City authorities had no intention of letting Chinatown rebuild. Echoing their sentiment, Syndey Tyler, in a book written soon after the disaster, claimed the removal of Chinatown would greatly improve the nature of the future San Francisco. Likewise, the Oakland Monthly stated that the fire had “reclaimed to civilization and cleanliness the Chinese ghetto.” The mayor had been elected with the support of the very labor forces that had been antagonizing the Chinese community for decades, and he had no intention of disappointing his constituents by allowing things to revert to the way they were. He thought, along with many other prominent political and economic figures, that the Chinese community should be moved far south to Hunter’s Point. Once this occurred, the Burnham Plan could be initiated for downtown.

Hunter’s Point sits on an expanse of mud flats. At the time of the earthquake, it was an area of slaughterhouses. One can only imagine the stench in the air, or the large amounts of animal waste polluting the environment. For the city’s political establishment, the idea of moving Chinatown to Hunter’s Point was so favorable that it arose again and again in discussion, even as other locations were considered and discarded.

The Chinatown community was less than thrilled at the prospect, but for April and May generally remained silent on the issue. Many found themselves too busy trying to repair their lives: newspapers reported that Chinese property owners intended to begin anew where their holdings had been, and that “Chinese leaders had contacted famous lawyers who…said that anyone who owned or leased properties could legally build new buildings.”

For the city’s leaders, however, a sticking point developed that had nothing to do with building ownership. If the Chinese merchants were forced to move, it would disrupt both tax revenues and duties from trade with China. In 1905, Chinese merchants are thought to have paid almost fifteen million dollars in import duties; if they left the city altogether, or even paused their operations, it would have resulted in significant financial losses for San Francisco.

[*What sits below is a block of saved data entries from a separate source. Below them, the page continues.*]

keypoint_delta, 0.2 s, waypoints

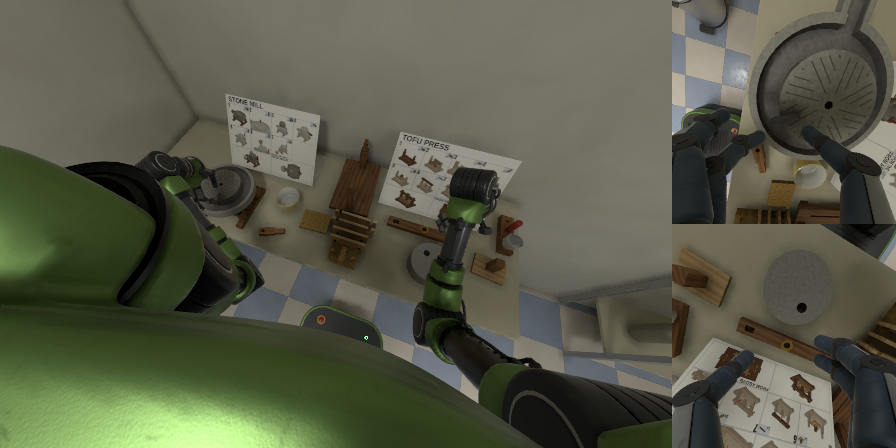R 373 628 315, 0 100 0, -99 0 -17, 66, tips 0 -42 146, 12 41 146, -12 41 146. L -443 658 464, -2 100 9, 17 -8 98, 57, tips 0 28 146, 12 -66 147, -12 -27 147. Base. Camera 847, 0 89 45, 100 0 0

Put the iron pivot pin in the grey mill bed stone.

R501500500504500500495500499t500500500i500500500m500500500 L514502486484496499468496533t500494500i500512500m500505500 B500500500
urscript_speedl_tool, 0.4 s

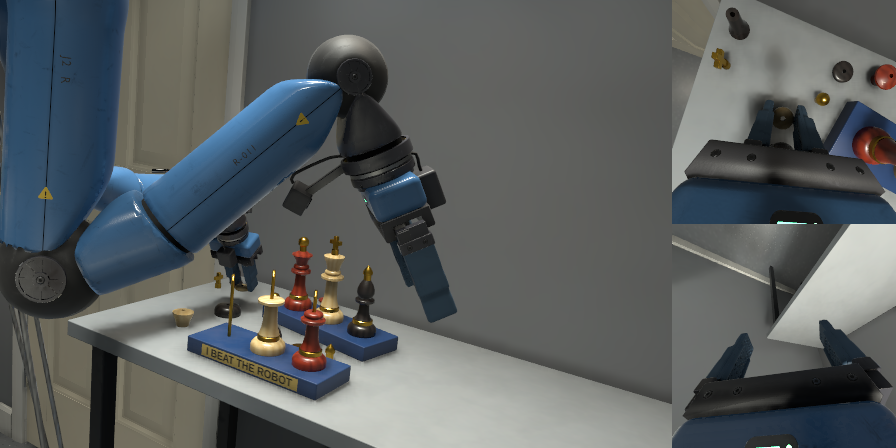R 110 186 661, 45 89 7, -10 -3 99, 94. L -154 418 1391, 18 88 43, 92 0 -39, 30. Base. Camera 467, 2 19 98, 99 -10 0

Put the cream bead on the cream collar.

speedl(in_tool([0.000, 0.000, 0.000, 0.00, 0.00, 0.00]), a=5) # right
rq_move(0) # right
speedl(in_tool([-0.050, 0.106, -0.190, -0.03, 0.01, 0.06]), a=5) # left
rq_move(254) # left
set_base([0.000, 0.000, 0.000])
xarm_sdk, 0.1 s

In one of the great ironies of the battle, the white owners of property in Chinatown campaigned heavily for the Chinese return, for the Chinese residents and merchants were willing to pay vastly inflated rents and leases for space. These economics were likely the deciding factor in the city deciding to “back off.” Throughout the summer of 1906, reconstruction began in earnest in the original Chinatown, and the returning residents celebrated victory against the “outsiders.”

In the eyes of city authorities, however, this return was conditional. Herbert E. Law, Chairman of the Subcommittee for Street Planning, declared in May that “it is important to have the streets of Chinatown laid out in a better manner…we ought to do away with the blind alleys and have the thoroughfares so arranged that the locality will be accessible in every part and be easily policed.” If the Burnham Plan could not be implemented in full, then downtown would have to be modified as best as possible to fit the Plan. The city further specified that buildings in the area needed to be made of fire-proof material.

This metamorphosis encouraged Chinatown’s community to revamp, and in some cases to self-police. Merchants grouped together into the Six Companies, which systematically denied gamblers places to play their games, and the Peace Society, which mediated tong disputes and, by 1924, moved to dissolve the gangs themselves.

These measures were far more successful than the city police raids of decades past, which had done little more than stir up rage within the community. This is not to say that Chinatown emerged after the earthquake as a new utopia; but there was much improvement over what had existed before. Within a few years, Chinatown had become more prominent and politically powerful than ever before, buoyed by tourism and a recognition of its collective economic impact.

One of the perpetually fascinating aspects of disasters is how the people survive and recover afterwards. The act of rebuilding, of reassembling life from the pieces left in disaster’s wake, seems symbolic of humankind’s indomitable will and unbreakable spirit.